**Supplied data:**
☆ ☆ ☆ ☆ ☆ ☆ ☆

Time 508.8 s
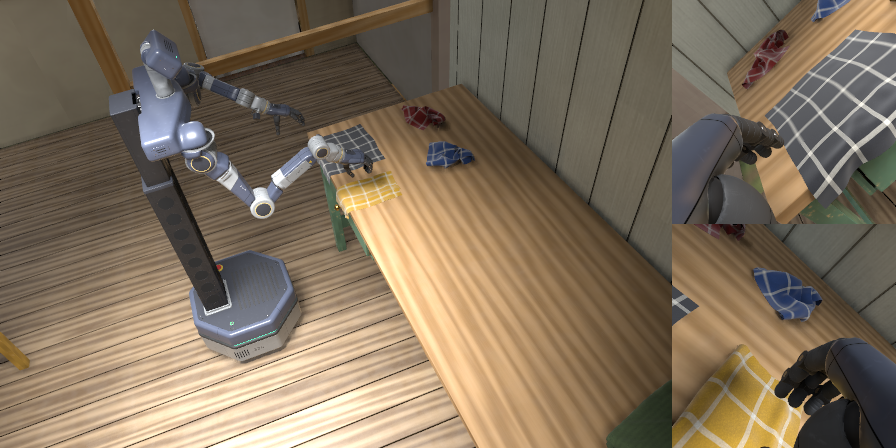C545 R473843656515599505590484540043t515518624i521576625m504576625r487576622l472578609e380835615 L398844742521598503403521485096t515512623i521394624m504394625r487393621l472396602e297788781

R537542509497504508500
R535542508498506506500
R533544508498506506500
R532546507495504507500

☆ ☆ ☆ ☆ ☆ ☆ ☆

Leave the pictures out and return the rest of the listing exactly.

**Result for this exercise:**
Time 508.8 s
C545 R473843656515599505590484540043t515518624i521576625m504576625r487576622l472578609e380835615 L398844742521598503403521485096t515512623i521394624m504394625r487393621l472396602e297788781

R537542509497504508500
R535542508498506506500
R533544508498506506500
R532546507495504507500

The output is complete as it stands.